Farm Bureau suggests that the relevant portion of Grange is dictum. It is not. "[D]ictum is a judicial comment made during the course of delivering a judicial opinion, but one that is unnecessary to the decision in the case and therefore not precedential (though it may be considered persuasive.)" Carr v. Lansing , 259 Mich.App. 376, 383-384, 674 N.W.2d 168 (2003) (quotation marks and citation omitted). However, "when a court of last resort intentionally takes up, discusses and decides a question germane to, though not necessarily decisive of, the controversy, such decision is not dictum but is a judicial act of the court which it will thereafter recognize as a binding decision." Id. at 384, 674 N.W.2d 168 (quotation marks, citation, and brackets omitted).
Meemic contends that the above application of Grange is inapt because Grange specifically held that where custody of a minor is governed by a court order, parents are bound by the order and lose the legal capacity to establish a domicile of choice for that minor. Again, this rule does not cleanly apply here because the order of filiation did exactly what the custody orders in Grange did not: it reserved to the parents their right to determine both residence and domicile, with some limitations. The order did not set forth a parenting time schedule, let alone one that required equal parenting time. This alone takes this order outside what was addressed in footnote 78.
With that in mind, we hold that the trial court needed to look beyond the order of filiation to determine plaintiff's actual domicile, as the order of filiation was not dispositive. To do so, the trial court should have reverted to the traditional multifactored analyses from Workman v. Detroit Auto Inter-Ins. Exch. , 404 Mich. 477, 274 N.W.2d 373 (1979), and Dairyland Ins. Co. v. Auto-Owners Ins. Co. , 123 Mich.App. 675, 333 N.W.2d 322 (1983), to determine plaintiff's domicile. See Grange , 494 Mich. at 498 n. 41, 835 N.W.2d 363 ("The Workman - Dairyland multifactored framework comprises the one now commonly employed by Michigan courts when a question of fact exists as to where a person is domiciled.").
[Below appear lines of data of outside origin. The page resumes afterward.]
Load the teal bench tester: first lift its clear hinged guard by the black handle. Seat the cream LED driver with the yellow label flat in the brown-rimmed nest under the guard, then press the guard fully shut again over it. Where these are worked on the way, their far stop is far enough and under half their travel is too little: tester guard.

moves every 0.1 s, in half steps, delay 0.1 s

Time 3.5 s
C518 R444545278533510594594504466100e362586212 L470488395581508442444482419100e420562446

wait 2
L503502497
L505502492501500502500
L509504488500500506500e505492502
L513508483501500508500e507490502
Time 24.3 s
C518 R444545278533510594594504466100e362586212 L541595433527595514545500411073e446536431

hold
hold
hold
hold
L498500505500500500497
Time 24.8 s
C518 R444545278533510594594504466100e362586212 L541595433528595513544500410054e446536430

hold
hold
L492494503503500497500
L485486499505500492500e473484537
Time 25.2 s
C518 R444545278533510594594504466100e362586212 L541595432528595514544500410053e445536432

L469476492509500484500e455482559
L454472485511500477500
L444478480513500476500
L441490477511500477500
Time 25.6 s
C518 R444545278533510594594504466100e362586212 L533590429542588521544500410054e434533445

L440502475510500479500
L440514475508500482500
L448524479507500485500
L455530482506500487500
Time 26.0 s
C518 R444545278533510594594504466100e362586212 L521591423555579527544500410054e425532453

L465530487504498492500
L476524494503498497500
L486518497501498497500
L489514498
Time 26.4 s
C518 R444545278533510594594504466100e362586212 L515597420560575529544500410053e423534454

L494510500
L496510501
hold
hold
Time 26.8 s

Here, there was a substantial amount of testimony to suggest that plaintiff's father had always operated as plaintiff's primary custodian and that both parents intended to continue that arrangement before and after the automobile accident. Rather than stand in the position of the finder of fact, we think it more appropriate that the trial court be afforded an opportunity to weigh the above evidence. See Grange , 494 Mich. at 490, 835 N.W.2d 363 (noting that the issue of domicile is ordinarily a question of fact). Suffice it to say, however, in light of the fact that the order of filiation did not conclusively determine plaintiff's domicile, the trial court erred in not weighing the additional relevant evidence when it made its initial domicile determination.
Reversed and remanded for the trial court to reassess its determination regarding plaintiff's domicile. We do not retain jurisdiction.
Gadola, P.J., and Markey and Murray, JJ., concurred.